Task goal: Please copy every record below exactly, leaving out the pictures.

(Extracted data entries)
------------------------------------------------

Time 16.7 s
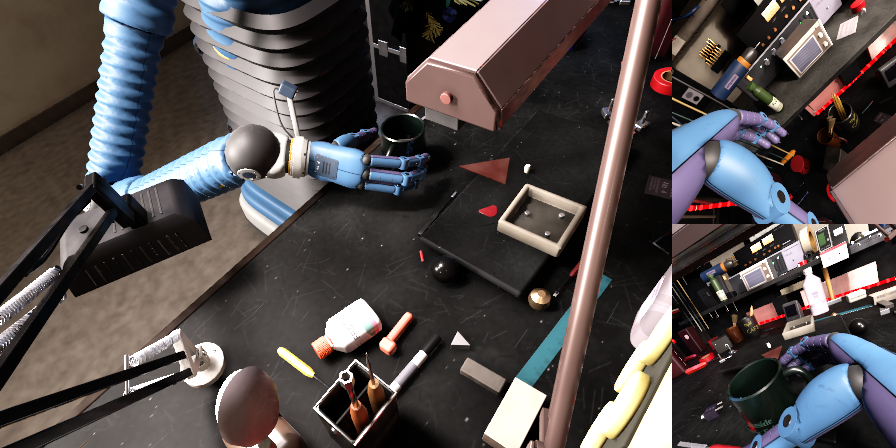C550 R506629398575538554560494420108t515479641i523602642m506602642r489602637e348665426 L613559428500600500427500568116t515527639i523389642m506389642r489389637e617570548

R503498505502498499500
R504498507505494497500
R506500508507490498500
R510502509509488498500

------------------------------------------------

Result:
Time 16.7 s
C550 R506629398575538554560494420108t515479641i523602642m506602642r489602637e348665426 L613559428500600500427500568116t515527639i523389642m506389642r489389637e617570548

R503498505502498499500
R504498507505494497500
R506500508507490498500
R510502509509488498500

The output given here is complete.